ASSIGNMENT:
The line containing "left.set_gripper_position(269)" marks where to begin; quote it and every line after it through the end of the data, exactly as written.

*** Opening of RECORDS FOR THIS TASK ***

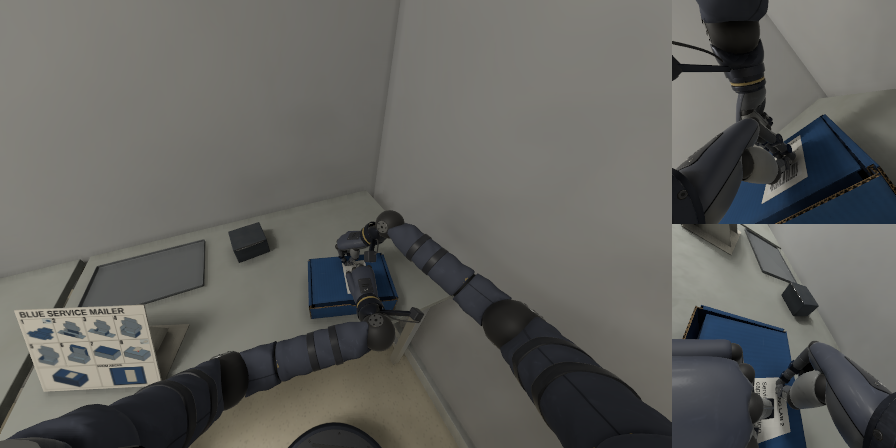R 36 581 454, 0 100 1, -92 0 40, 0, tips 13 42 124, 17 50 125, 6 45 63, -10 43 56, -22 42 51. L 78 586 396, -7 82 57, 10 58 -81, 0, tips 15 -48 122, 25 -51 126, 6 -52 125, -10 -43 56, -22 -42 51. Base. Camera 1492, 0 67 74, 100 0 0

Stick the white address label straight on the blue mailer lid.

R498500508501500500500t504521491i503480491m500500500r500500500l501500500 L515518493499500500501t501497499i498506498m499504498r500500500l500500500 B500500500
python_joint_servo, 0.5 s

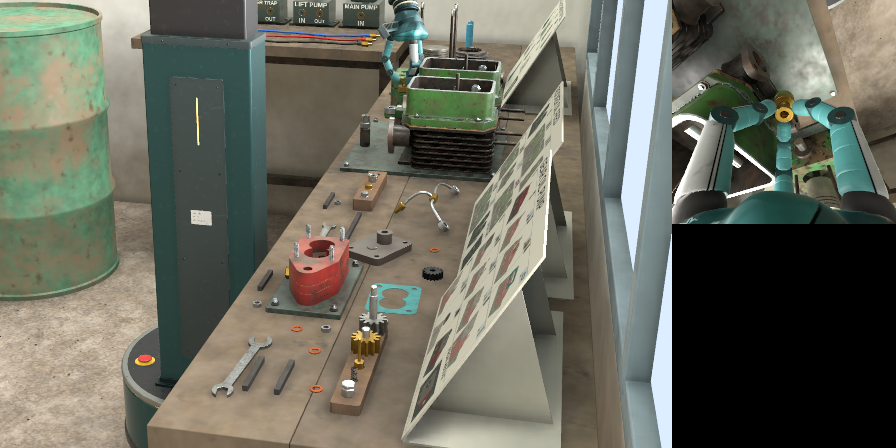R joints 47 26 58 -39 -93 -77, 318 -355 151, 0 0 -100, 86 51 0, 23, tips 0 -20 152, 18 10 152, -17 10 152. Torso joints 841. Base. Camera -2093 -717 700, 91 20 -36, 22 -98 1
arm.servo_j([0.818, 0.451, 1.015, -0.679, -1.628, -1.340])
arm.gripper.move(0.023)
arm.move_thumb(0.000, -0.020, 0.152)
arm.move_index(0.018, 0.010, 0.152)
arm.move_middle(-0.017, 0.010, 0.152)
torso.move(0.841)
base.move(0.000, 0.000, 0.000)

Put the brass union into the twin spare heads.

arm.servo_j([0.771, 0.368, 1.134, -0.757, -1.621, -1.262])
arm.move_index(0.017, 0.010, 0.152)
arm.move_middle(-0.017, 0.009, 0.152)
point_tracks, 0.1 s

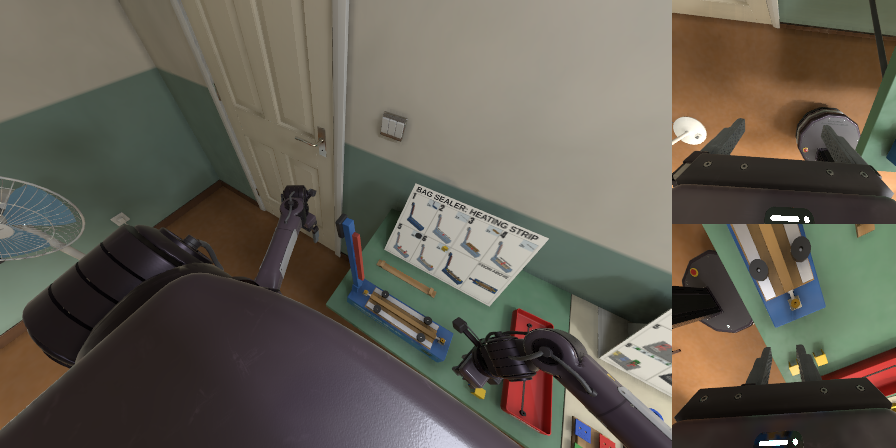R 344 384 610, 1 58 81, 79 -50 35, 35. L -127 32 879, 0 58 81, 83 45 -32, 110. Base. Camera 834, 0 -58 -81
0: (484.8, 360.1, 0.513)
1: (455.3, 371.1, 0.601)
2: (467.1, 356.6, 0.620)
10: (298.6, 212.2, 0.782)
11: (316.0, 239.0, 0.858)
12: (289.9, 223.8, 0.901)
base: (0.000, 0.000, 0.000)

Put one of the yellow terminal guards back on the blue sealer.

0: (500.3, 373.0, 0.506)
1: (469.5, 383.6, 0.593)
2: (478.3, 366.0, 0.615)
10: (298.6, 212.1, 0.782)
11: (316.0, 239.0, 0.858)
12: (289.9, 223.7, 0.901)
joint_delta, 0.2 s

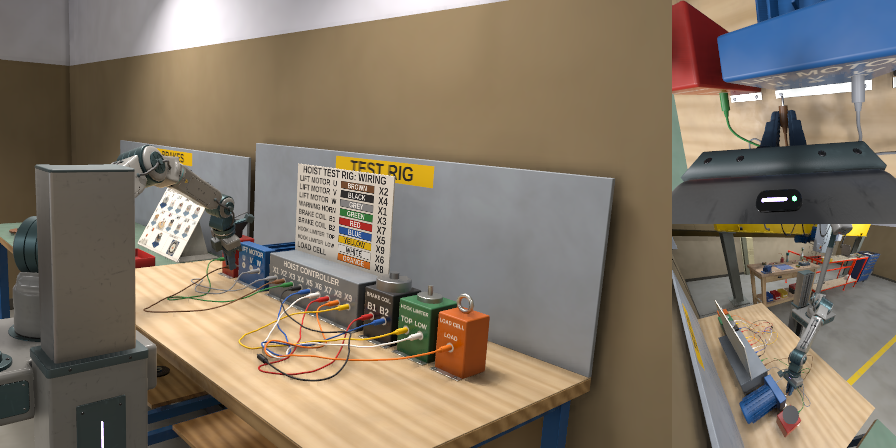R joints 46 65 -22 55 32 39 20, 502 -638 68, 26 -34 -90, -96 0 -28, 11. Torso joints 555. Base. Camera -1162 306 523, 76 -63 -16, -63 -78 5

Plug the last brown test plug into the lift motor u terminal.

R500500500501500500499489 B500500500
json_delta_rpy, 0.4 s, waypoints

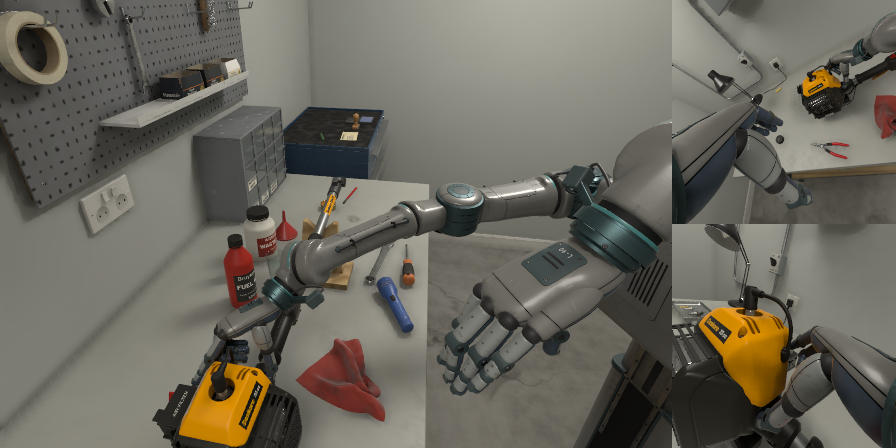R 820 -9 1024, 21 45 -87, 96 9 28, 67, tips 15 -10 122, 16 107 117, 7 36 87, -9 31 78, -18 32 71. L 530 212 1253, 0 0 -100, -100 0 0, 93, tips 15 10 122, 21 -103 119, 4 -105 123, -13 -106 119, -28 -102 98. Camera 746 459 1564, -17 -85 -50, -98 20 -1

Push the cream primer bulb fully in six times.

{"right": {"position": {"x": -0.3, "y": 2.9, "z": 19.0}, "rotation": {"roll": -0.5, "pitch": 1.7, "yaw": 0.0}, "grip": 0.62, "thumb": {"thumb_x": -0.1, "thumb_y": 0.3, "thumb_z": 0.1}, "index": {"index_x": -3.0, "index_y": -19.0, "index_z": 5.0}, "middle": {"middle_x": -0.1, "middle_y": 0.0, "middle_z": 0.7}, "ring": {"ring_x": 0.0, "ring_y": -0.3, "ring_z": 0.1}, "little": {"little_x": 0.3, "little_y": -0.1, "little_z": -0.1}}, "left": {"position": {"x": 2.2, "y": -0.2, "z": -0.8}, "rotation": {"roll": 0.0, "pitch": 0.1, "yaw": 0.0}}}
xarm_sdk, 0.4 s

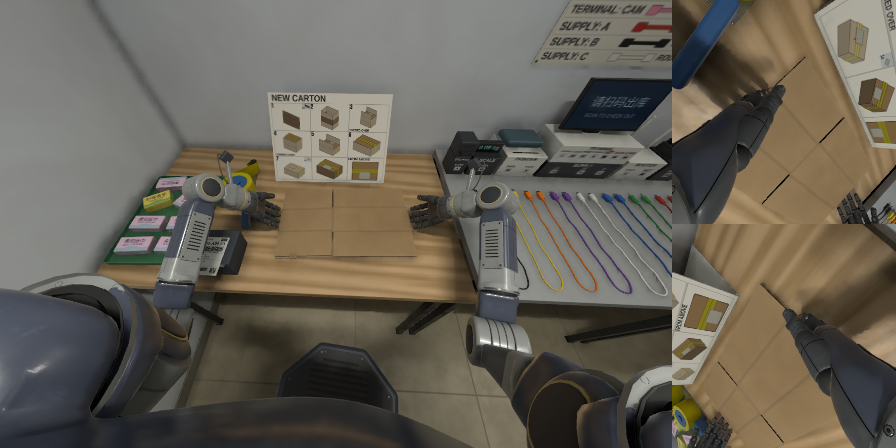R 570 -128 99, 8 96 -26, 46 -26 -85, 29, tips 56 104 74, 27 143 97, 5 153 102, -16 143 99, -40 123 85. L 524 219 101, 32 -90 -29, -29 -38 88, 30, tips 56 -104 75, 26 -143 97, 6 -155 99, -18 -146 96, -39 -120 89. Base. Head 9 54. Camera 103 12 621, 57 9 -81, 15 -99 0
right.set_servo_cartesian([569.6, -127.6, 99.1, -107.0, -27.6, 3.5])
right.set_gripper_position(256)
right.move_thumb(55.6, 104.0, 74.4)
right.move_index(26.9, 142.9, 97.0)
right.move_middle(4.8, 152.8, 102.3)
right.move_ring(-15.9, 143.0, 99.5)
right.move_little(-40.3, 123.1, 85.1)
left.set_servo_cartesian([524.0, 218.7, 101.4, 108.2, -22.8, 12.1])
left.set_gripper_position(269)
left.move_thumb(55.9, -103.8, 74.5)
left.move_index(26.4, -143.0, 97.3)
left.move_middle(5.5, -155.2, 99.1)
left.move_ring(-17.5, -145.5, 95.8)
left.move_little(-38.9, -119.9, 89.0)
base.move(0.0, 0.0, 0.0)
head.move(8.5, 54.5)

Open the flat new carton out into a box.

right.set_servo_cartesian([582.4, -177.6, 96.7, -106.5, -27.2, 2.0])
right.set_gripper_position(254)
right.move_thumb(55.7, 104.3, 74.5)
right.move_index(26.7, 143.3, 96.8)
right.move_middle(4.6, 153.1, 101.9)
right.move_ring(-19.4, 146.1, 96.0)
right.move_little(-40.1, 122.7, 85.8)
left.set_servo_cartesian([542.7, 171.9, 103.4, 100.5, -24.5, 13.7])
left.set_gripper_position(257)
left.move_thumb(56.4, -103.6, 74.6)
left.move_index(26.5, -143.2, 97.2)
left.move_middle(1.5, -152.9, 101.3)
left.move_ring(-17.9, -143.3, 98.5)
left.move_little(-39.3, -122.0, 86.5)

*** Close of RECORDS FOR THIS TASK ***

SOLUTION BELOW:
left.set_gripper_position(269)
left.move_thumb(55.9, -103.8, 74.5)
left.move_index(26.4, -143.0, 97.3)
left.move_middle(5.5, -155.2, 99.1)
left.move_ring(-17.5, -145.5, 95.8)
left.move_little(-38.9, -119.9, 89.0)
base.move(0.0, 0.0, 0.0)
head.move(8.5, 54.5)

Open the flat new carton out into a box.

right.set_servo_cartesian([582.4, -177.6, 96.7, -106.5, -27.2, 2.0])
right.set_gripper_position(254)
right.move_thumb(55.7, 104.3, 74.5)
right.move_index(26.7, 143.3, 96.8)
right.move_middle(4.6, 153.1, 101.9)
right.move_ring(-19.4, 146.1, 96.0)
right.move_little(-40.1, 122.7, 85.8)
left.set_servo_cartesian([542.7, 171.9, 103.4, 100.5, -24.5, 13.7])
left.set_gripper_position(257)
left.move_thumb(56.4, -103.6, 74.6)
left.move_index(26.5, -143.2, 97.2)
left.move_middle(1.5, -152.9, 101.3)
left.move_ring(-17.9, -143.3, 98.5)
left.move_little(-39.3, -122.0, 86.5)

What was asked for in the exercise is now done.